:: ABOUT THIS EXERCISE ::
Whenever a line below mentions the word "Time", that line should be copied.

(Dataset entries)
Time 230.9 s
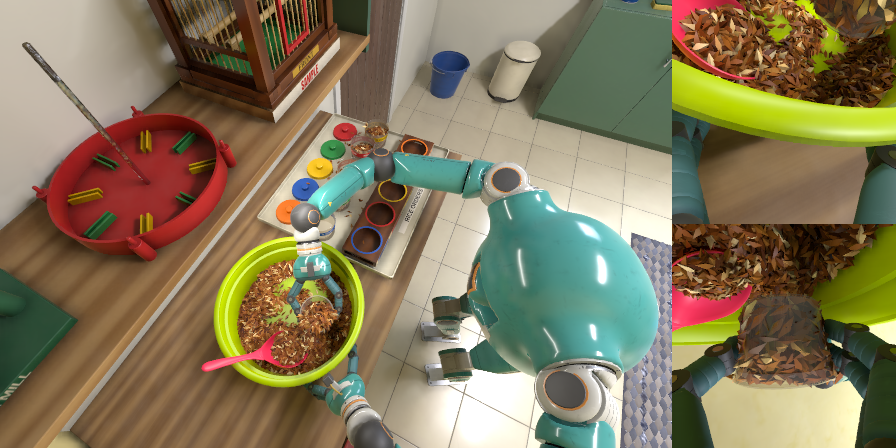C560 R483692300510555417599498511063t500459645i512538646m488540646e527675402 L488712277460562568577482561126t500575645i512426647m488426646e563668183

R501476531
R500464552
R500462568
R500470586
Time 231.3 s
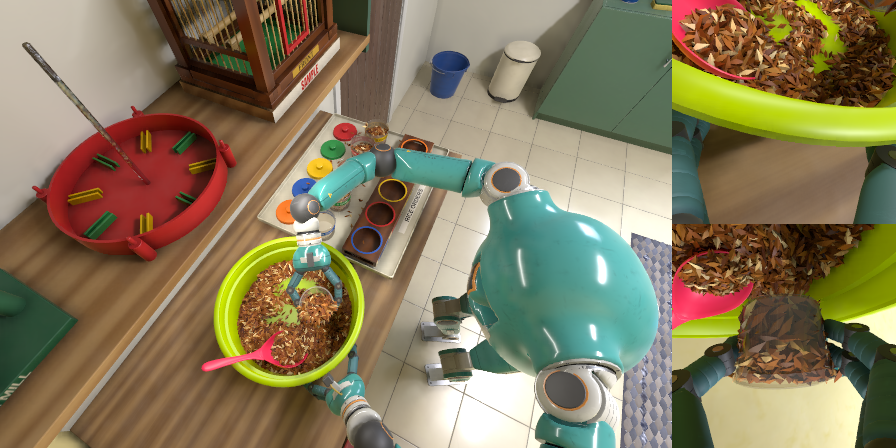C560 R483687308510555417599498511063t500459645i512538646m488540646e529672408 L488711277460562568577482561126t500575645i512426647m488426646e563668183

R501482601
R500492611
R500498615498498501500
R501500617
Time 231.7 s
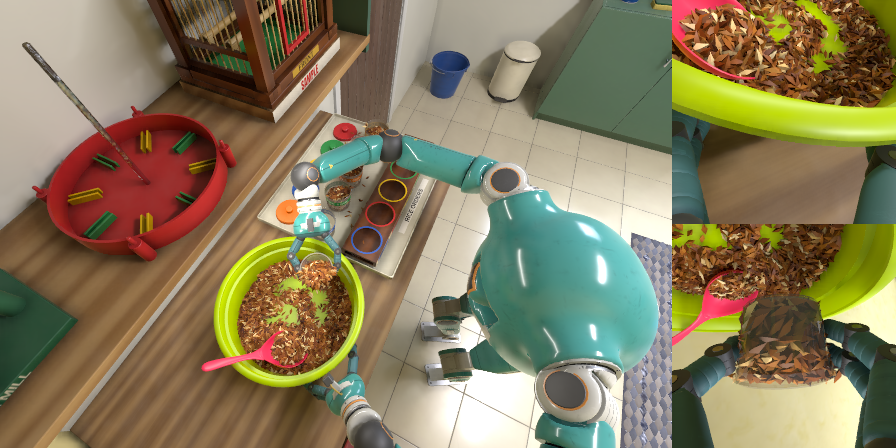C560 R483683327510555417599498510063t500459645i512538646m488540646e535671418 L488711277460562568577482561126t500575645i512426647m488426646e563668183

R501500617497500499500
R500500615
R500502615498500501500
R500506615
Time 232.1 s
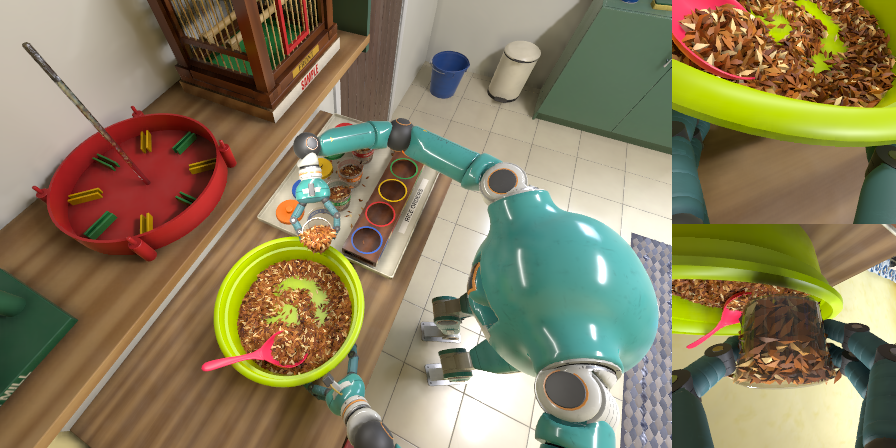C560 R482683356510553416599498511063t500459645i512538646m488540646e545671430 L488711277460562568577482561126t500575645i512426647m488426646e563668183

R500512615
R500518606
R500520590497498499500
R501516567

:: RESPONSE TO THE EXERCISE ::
Time 230.9 s
Time 231.3 s
Time 231.7 s
Time 232.1 s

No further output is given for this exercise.